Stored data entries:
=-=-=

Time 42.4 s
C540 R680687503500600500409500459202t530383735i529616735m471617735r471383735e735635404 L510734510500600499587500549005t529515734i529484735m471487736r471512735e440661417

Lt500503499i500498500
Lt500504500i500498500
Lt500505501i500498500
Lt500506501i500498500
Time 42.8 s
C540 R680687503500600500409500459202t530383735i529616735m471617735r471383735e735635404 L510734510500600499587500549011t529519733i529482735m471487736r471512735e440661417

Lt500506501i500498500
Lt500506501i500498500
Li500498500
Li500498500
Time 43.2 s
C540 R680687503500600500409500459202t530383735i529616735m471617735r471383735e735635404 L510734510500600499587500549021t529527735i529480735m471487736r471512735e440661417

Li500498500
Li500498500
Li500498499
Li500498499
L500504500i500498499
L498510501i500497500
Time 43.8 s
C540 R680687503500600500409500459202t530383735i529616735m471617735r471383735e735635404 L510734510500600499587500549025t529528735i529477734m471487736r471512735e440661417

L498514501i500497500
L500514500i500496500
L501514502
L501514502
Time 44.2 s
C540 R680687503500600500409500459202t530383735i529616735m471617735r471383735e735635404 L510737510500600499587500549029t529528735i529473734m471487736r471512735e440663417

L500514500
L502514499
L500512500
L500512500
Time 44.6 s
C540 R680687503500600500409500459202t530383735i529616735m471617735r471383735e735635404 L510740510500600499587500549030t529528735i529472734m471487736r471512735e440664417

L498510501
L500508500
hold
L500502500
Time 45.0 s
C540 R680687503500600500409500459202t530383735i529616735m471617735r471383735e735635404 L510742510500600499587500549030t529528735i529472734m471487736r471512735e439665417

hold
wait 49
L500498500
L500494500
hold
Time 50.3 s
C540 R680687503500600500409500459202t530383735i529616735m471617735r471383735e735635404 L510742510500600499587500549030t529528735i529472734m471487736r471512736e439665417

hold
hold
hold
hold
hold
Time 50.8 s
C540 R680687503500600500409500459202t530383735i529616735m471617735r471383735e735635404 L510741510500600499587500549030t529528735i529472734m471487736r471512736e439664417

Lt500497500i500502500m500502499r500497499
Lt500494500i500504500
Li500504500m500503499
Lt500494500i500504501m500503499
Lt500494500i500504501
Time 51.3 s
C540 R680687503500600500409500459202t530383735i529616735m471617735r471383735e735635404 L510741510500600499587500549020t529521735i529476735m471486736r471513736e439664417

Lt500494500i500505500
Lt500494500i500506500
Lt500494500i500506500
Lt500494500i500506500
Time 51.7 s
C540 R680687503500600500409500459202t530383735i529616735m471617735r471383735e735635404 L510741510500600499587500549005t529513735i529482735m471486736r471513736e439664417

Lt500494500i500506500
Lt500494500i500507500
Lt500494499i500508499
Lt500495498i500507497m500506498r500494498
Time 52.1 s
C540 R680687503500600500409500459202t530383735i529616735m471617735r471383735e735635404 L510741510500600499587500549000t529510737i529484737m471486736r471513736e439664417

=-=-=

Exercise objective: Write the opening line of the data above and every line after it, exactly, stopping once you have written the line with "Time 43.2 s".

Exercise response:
Time 42.4 s
C540 R680687503500600500409500459202t530383735i529616735m471617735r471383735e735635404 L510734510500600499587500549005t529515734i529484735m471487736r471512735e440661417

Lt500503499i500498500
Lt500504500i500498500
Lt500505501i500498500
Lt500506501i500498500
Time 42.8 s
C540 R680687503500600500409500459202t530383735i529616735m471617735r471383735e735635404 L510734510500600499587500549011t529519733i529482735m471487736r471512735e440661417

Lt500506501i500498500
Lt500506501i500498500
Li500498500
Li500498500
Time 43.2 s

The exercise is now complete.